There’s nothing tricky about it really. If your initial “choice” (whether secret or otherwise) does not restrict the additional information that the host will provide, then it cannot have any effect on the relative probabilities among the doors that remain for your final choice. All remaining doors (including your initial “choice”) must have equal probability - this must trivially be true by symmetry, since two potential players could simultaneously make two different initial choices.

I refer you again to my posts #8 and #9 which I think give the clearest framework for understanding when there is asymmetry of information. The host is effectively offering to provide additional information: a comparison between some (sub)set of doors to tell which of that set of doors is better. If your initial choice restricts the host to exclude the initial door from inclusion in that set, then your information about the initial door is different from the information that you have about the other doors that are included in the comparison set. But if your initial choice does not exclude the initial door from inclusion in the comparison set, then the information you have about the initial door is the same as the information that you have about the other doors.

I wasn’t entirely sure from the OP just what was the “actual game played” and what was the “variation.”

I meant both as a “variation on the original Monty Hall problem.”

So lets say Variation A: You pick first, knock out 3, then you can switch.
Variation B: You don’t pick first (except in your head), knock out 3, then you choose.

To be clear, the difference between A and B is whether your initially chosen door is available for the host to include as one of the 3 zonk doors that he opens. In A your initial choice may not be opened; in B it is available to the host and may be opened.

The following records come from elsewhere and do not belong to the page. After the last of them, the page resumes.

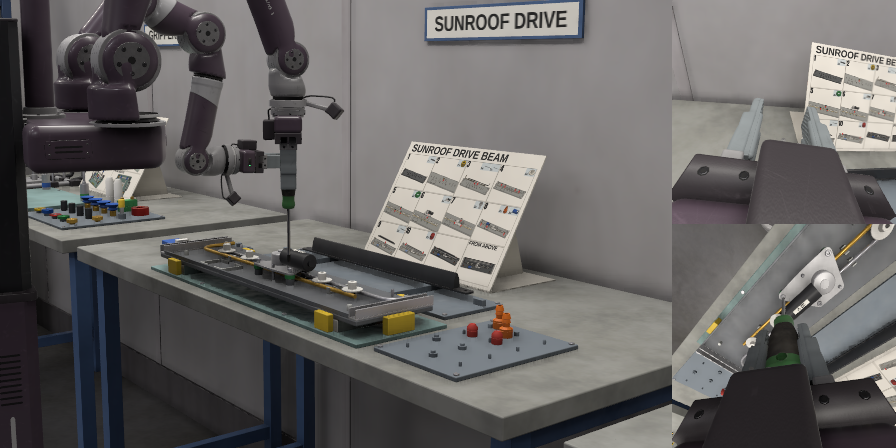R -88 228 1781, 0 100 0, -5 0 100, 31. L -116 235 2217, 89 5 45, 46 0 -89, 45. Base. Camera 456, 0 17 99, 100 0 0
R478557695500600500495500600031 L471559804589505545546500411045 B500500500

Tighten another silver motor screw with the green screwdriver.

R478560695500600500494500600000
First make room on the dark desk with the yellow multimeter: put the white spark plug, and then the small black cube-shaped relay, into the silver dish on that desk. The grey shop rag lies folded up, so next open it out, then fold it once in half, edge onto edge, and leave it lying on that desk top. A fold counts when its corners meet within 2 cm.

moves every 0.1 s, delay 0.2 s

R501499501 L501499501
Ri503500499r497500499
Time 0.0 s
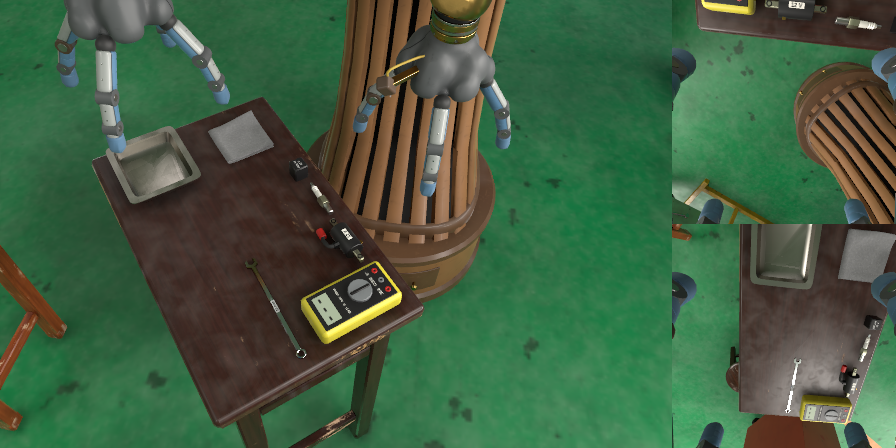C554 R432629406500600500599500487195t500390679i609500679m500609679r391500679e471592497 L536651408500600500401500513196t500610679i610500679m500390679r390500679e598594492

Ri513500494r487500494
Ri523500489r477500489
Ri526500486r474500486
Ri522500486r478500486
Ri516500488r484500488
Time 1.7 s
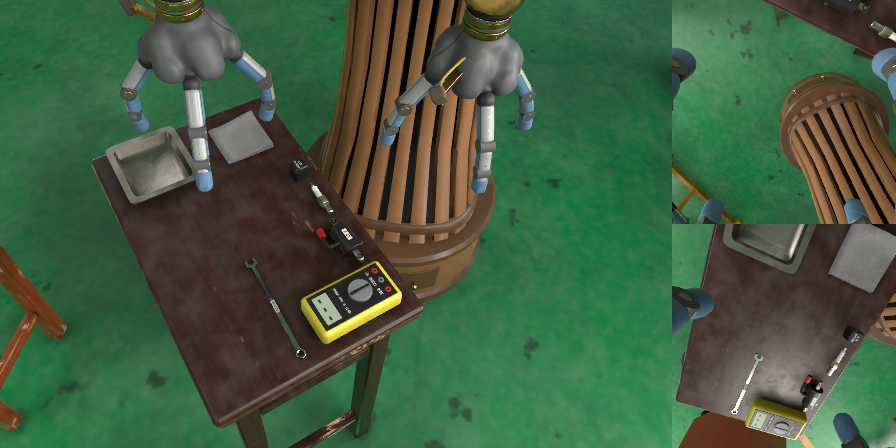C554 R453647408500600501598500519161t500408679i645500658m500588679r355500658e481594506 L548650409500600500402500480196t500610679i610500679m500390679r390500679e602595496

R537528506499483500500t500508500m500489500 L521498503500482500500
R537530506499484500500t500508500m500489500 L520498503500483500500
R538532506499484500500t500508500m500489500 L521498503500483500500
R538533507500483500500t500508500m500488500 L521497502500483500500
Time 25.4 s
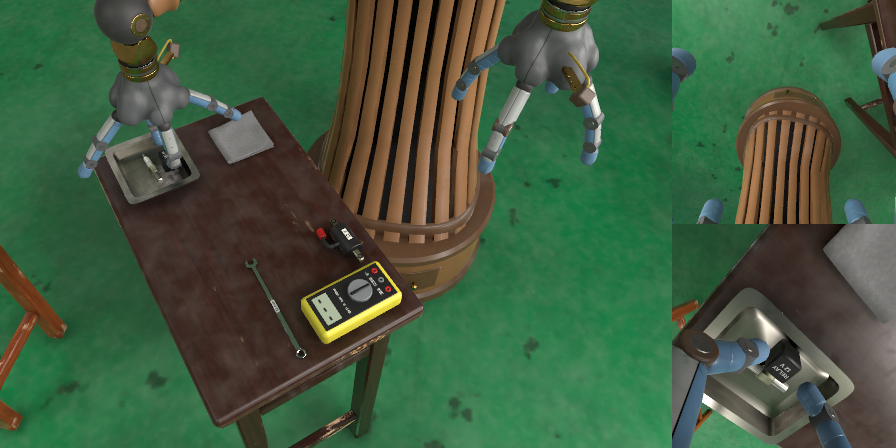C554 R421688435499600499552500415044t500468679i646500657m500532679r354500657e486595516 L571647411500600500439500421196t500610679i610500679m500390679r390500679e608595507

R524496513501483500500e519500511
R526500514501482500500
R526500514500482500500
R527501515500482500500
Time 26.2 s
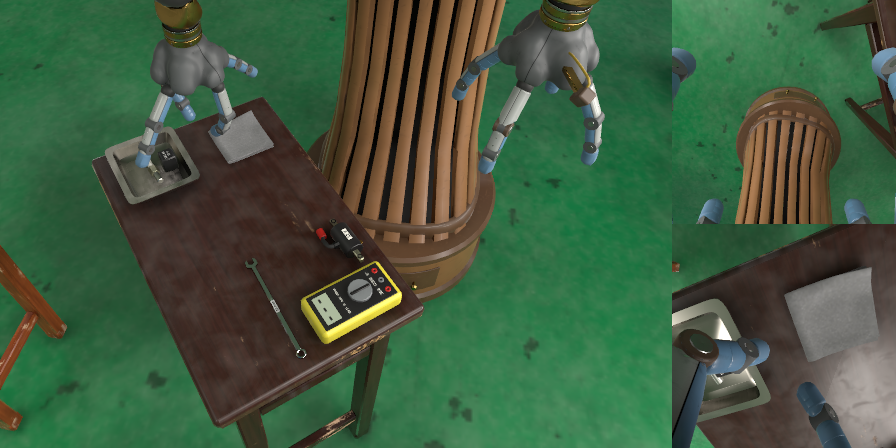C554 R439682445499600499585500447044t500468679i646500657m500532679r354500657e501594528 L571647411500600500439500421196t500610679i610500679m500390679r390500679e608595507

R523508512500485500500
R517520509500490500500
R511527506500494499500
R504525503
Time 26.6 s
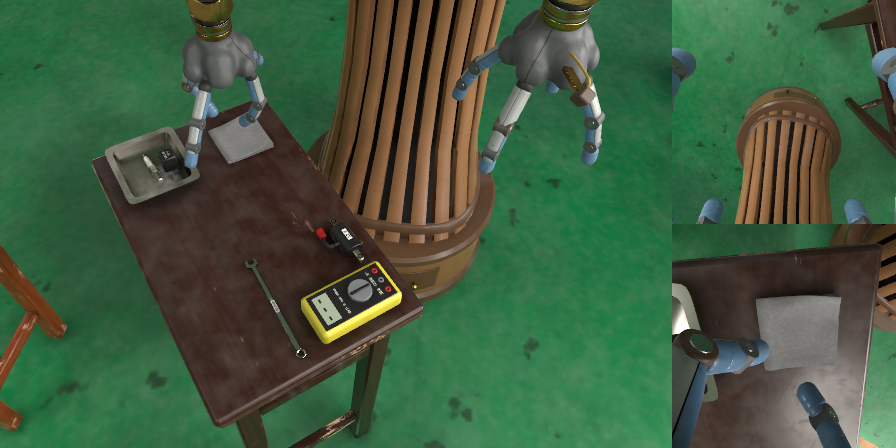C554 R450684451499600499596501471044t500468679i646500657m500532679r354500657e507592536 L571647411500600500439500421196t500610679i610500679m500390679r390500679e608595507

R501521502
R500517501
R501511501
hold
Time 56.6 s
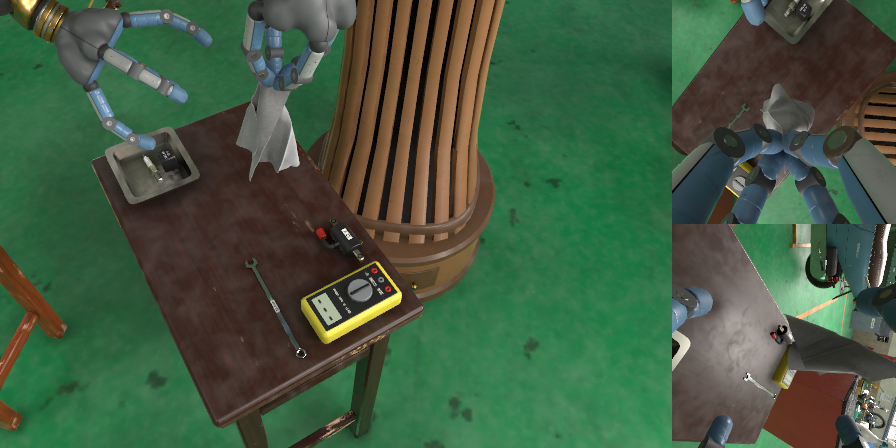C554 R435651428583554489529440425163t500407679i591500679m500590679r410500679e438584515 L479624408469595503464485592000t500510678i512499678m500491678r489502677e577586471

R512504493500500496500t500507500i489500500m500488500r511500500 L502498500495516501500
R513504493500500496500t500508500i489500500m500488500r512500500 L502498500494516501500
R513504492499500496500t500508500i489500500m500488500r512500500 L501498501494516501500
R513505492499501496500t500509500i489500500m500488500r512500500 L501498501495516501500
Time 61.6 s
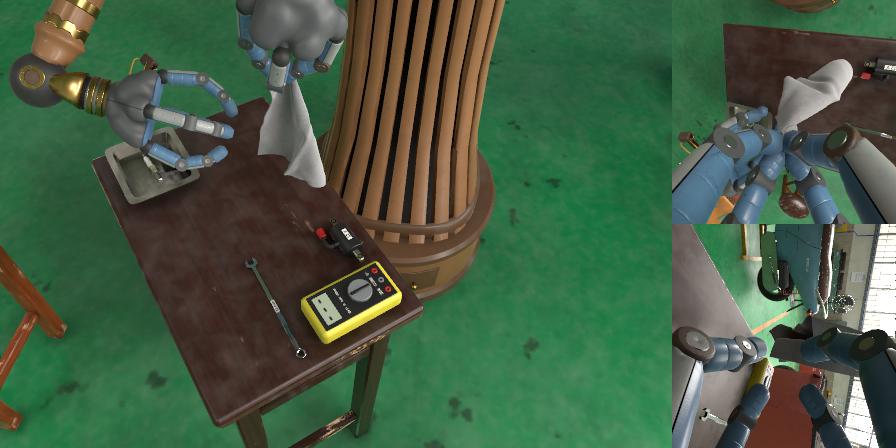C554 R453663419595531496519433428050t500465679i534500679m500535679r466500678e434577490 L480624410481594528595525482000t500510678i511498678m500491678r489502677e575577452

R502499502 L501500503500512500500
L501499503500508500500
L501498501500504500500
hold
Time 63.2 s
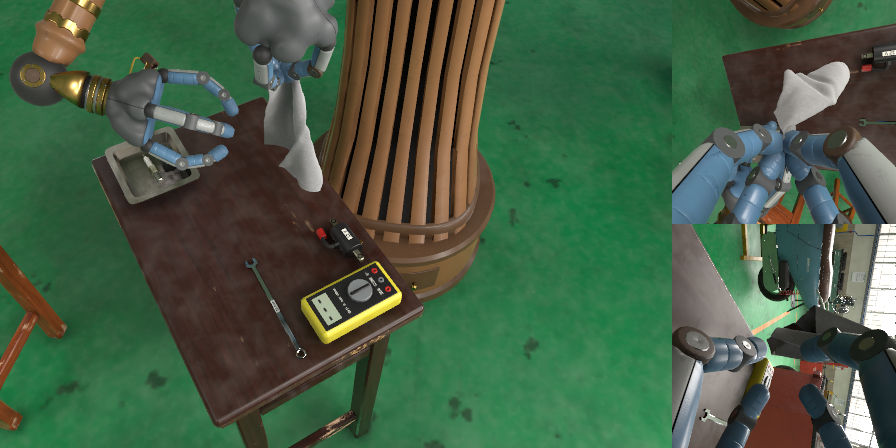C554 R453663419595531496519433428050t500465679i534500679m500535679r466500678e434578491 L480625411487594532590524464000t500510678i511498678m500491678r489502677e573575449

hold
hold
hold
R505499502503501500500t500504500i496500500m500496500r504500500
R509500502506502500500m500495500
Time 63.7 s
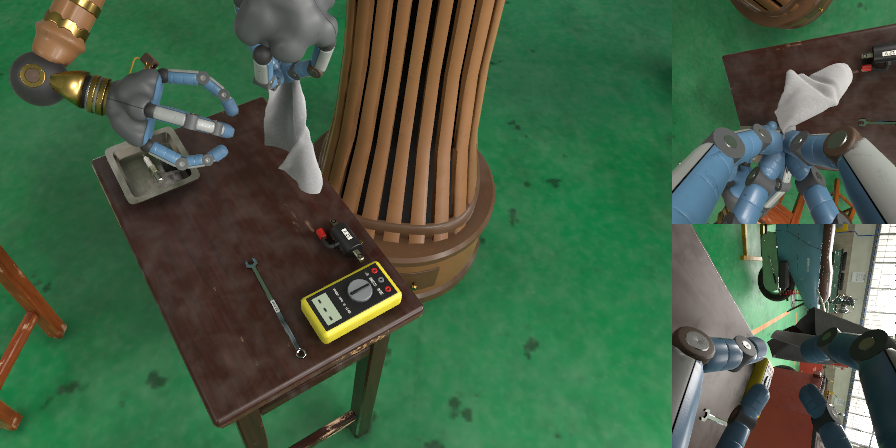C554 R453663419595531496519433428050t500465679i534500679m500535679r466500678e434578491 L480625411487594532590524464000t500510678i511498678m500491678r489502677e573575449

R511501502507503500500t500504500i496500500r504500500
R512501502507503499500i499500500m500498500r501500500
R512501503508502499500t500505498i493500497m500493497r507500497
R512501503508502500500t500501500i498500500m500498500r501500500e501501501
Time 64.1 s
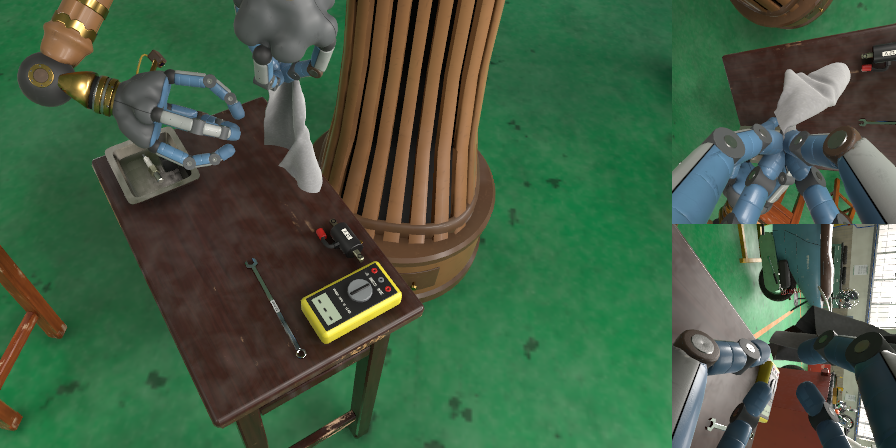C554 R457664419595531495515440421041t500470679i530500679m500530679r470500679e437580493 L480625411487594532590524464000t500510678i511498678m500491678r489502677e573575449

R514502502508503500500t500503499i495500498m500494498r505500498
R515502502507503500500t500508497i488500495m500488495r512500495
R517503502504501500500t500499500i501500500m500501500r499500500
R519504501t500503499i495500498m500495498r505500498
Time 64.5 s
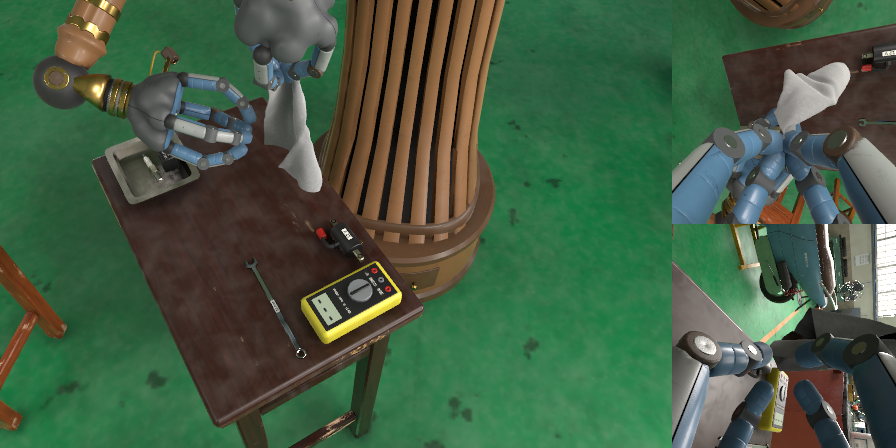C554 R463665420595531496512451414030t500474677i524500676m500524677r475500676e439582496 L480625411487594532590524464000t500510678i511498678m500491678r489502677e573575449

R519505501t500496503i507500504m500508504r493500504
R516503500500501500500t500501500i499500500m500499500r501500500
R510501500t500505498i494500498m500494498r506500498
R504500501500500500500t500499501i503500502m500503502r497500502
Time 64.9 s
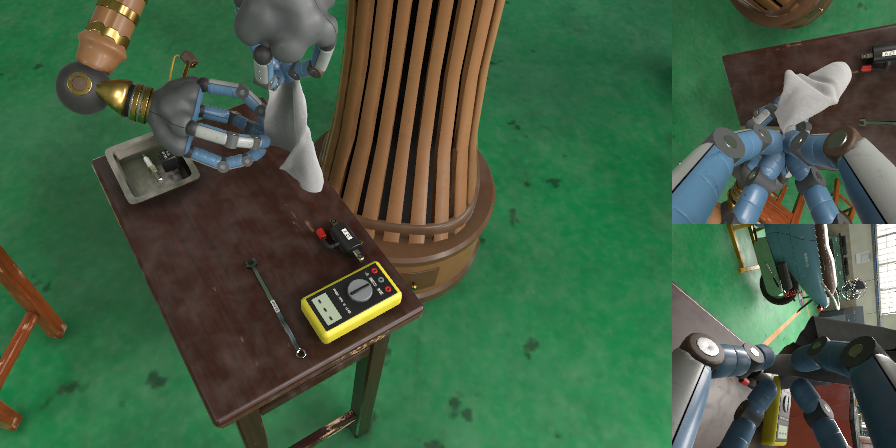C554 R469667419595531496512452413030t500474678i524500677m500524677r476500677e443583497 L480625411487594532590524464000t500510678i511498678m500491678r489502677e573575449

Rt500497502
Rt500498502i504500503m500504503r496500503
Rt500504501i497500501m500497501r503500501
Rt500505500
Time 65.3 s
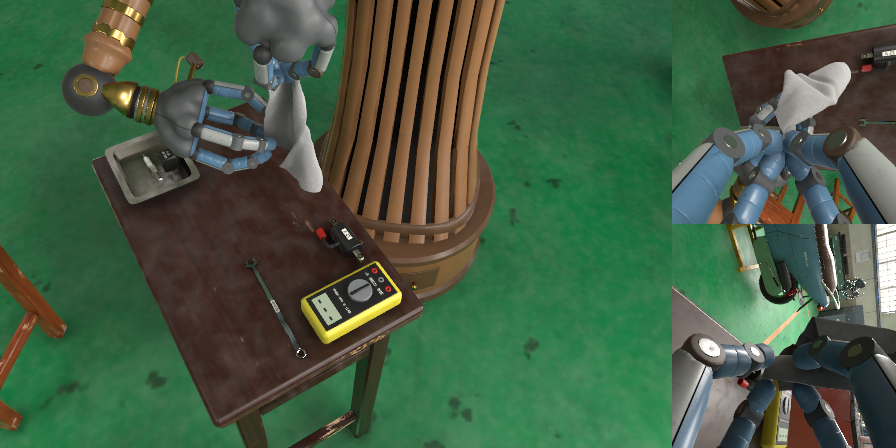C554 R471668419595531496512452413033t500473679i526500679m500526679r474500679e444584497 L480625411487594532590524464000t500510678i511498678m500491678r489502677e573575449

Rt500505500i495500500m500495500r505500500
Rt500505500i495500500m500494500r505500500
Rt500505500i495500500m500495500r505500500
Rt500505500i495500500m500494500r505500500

Then, to summarize clearly the chance of getting the car:

Variation A:
Stick with initial choice, p=1/7
Switch to an other of 3 remaining doors, p=2/7

Variation B:
Stick with initial choice if still available, p=1/4
Switch to another of the 3 (or 4) remaining doors, p=1/4

Once you know the correct answer to that particular puzzle, yours may be the easiest way to convince someone else of that answer.

I was trying to present a general framework that leads to the correct answer in a wider variety of probability puzzles.